Analyses are the results of running a bioinformatic workflow on sample data.
When an analysis is started, the sample data is run through a series of bioinformatic tools to produce a meaningful result that is made available to the user.
Analyzing sample data is the most computationally intensive task Virtool performs. It can take minutes or hours to run analyses for large, complex sample libraries.
Long-running analyses are therefore tracked under the Jobs tab.
From an analysis job, you can easily navigate to the analysis listing for the sample being analyzed.
Sample data is automatically trimmed during analysis. Trimmed data are cached so that data doesn’t have to be re-run.
Analyses make use of references composed of pathogen sequences. Since references are modifiable and versioned, analyses are linked to specific versions of a reference. If a sample needs to be analyzed against newer version, a new analysis must be created.

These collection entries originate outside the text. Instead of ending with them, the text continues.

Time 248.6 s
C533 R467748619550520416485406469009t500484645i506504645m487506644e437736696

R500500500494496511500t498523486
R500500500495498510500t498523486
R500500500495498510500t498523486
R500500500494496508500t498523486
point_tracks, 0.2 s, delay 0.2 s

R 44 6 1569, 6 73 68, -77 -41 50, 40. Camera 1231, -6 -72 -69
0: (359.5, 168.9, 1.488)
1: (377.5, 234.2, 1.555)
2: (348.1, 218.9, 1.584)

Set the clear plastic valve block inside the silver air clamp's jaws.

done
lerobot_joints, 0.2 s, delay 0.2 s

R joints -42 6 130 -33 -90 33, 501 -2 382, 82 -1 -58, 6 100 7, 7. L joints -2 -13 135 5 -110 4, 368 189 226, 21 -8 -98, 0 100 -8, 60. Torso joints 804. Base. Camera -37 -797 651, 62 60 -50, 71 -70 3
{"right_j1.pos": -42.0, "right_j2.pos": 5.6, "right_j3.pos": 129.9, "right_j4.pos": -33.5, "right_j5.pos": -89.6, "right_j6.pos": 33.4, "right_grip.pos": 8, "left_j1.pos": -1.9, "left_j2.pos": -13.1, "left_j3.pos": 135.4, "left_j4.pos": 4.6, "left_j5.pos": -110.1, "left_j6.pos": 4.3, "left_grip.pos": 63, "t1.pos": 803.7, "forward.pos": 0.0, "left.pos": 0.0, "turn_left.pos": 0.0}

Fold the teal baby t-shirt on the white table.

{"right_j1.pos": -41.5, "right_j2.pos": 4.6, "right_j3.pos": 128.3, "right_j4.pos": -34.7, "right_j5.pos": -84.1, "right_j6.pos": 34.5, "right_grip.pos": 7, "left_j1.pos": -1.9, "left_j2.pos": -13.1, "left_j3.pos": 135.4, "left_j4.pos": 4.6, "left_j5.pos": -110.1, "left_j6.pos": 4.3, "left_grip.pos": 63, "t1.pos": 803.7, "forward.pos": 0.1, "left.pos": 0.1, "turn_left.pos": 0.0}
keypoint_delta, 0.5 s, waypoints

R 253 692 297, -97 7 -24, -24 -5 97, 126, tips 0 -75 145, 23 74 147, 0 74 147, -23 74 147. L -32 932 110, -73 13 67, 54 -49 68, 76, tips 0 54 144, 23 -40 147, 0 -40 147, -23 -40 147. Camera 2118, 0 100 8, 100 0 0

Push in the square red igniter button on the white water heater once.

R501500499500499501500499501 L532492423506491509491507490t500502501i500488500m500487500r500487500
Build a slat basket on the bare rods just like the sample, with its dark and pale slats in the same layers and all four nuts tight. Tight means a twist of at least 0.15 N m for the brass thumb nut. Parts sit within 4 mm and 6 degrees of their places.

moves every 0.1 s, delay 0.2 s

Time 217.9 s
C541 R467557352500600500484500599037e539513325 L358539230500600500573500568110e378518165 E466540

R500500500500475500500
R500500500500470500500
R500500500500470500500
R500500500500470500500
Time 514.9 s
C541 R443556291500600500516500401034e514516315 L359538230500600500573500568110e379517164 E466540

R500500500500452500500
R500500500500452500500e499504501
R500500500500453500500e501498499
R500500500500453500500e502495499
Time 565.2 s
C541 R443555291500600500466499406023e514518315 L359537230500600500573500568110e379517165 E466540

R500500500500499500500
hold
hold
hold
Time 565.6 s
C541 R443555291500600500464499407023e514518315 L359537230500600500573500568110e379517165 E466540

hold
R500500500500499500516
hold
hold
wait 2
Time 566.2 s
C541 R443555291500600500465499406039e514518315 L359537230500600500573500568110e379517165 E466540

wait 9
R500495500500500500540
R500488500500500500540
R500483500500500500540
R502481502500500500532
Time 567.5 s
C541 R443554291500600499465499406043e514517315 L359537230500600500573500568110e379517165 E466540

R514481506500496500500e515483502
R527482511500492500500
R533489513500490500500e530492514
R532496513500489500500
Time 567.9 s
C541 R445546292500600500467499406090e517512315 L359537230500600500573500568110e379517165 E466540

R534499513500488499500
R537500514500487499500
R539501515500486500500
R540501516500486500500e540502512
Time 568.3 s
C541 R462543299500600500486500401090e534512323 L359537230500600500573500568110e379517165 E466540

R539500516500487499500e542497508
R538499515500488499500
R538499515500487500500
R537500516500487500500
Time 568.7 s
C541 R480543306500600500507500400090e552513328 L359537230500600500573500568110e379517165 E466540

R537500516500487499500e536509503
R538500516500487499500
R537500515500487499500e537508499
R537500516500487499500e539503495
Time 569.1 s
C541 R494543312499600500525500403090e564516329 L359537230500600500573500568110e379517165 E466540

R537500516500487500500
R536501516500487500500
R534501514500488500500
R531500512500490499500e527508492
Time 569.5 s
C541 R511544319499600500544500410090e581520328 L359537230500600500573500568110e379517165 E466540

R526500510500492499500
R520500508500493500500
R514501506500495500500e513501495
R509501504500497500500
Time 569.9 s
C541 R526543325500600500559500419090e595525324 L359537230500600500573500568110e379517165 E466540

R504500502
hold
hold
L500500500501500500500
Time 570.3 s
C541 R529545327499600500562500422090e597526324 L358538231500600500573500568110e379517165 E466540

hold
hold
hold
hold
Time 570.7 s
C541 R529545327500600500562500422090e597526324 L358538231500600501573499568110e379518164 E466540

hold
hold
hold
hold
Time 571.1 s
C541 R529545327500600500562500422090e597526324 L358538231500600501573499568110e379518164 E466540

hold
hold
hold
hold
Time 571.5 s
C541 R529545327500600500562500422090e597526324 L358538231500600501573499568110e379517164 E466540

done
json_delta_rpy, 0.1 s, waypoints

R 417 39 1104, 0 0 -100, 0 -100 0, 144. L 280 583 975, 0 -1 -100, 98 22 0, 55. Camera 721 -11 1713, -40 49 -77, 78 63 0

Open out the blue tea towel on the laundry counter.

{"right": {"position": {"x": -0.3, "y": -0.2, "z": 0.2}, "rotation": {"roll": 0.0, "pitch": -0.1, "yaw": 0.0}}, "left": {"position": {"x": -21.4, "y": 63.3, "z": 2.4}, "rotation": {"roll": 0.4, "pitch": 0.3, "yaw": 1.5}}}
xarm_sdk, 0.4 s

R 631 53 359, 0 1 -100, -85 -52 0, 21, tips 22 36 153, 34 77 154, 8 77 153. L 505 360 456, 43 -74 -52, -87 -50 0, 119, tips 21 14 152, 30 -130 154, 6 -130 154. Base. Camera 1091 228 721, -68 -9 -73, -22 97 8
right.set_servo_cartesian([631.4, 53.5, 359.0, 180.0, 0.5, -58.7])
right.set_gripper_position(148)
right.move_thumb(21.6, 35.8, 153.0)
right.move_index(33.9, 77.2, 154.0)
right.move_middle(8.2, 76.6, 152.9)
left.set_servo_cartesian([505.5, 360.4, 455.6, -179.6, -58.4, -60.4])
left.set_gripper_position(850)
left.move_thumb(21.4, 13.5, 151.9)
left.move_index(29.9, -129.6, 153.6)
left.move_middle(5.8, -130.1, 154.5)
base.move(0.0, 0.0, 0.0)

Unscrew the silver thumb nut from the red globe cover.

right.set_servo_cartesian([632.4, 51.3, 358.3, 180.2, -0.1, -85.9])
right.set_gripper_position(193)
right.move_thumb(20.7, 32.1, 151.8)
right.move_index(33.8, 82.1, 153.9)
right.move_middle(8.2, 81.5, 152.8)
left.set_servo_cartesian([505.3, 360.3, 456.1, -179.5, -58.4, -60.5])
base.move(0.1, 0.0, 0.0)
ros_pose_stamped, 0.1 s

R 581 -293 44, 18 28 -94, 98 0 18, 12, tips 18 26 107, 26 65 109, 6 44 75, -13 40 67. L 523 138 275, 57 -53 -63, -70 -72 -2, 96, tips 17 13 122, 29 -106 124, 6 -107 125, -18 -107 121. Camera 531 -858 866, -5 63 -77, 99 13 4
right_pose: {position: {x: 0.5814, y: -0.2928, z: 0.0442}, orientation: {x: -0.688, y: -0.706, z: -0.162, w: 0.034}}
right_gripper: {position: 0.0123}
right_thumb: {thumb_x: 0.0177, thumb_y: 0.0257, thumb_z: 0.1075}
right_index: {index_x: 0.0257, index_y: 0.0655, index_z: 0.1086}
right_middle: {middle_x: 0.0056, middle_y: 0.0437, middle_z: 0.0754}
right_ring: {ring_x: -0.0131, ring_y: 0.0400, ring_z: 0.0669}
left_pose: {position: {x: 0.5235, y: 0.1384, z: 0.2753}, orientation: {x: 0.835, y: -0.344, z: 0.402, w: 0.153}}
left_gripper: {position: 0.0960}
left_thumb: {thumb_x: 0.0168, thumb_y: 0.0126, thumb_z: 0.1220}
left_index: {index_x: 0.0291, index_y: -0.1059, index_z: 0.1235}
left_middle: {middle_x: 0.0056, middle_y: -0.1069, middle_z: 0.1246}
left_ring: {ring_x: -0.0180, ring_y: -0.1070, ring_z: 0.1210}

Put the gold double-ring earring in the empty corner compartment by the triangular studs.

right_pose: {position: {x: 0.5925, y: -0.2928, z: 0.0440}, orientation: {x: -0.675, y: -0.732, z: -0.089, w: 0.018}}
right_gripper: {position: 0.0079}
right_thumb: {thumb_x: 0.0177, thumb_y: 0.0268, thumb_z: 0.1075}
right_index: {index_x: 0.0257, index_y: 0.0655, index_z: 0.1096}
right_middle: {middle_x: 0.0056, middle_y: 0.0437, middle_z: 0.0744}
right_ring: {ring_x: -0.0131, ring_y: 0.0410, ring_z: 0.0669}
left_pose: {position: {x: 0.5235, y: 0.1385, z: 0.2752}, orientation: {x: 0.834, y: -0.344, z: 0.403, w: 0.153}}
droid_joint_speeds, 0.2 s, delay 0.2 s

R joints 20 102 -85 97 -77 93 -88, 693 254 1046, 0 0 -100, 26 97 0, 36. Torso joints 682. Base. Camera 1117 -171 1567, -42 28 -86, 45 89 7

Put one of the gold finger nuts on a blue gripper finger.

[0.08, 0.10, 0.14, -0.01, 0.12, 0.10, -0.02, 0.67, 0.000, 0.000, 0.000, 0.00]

Here is an example of a sample with multiple analyses using different workflows and different reference versions:
Subtractions are sets of host or non-pest sequence data used to eliminate non-pathogen reads from analysis results.
You can read more about creating and managing subtractions from the links below:
Navigate to a sample and click the Analyses tab
View the list of analyses
This page will list all the analyses that have been created or currently running on your sample. The following image shows that one analysis has been completed.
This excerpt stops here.